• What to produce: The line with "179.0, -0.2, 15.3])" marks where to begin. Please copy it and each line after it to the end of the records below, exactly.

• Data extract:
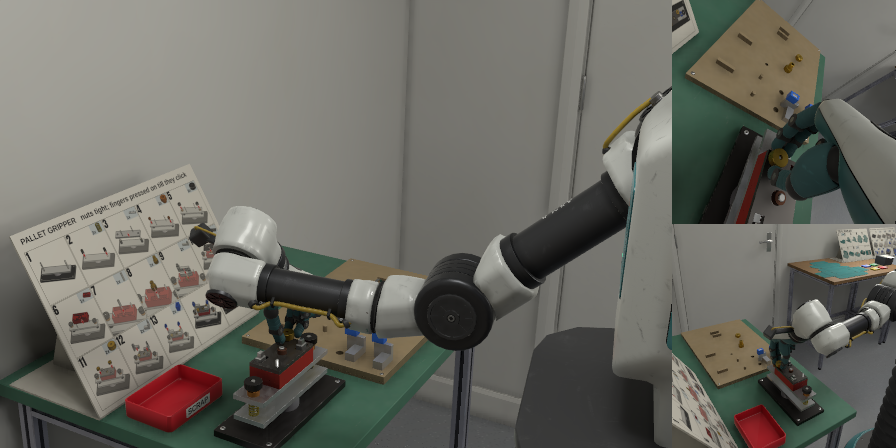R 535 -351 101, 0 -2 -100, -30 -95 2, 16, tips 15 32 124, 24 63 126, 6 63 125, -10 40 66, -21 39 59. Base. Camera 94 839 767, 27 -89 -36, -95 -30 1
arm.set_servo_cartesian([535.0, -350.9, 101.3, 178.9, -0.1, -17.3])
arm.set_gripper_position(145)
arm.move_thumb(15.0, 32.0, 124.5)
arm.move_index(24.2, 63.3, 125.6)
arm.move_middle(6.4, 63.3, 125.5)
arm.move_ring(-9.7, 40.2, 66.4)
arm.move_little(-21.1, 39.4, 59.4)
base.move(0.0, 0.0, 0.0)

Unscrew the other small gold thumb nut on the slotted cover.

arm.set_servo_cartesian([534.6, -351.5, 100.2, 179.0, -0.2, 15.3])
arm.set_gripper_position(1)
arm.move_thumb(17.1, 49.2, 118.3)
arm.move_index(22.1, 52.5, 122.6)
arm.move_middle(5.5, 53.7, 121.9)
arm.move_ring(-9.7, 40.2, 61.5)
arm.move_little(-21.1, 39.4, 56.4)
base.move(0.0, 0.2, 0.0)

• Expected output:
arm.set_servo_cartesian([534.6, -351.5, 100.2, 179.0, -0.2, 15.3])
arm.set_gripper_position(1)
arm.move_thumb(17.1, 49.2, 118.3)
arm.move_index(22.1, 52.5, 122.6)
arm.move_middle(5.5, 53.7, 121.9)
arm.move_ring(-9.7, 40.2, 61.5)
arm.move_little(-21.1, 39.4, 56.4)
base.move(0.0, 0.2, 0.0)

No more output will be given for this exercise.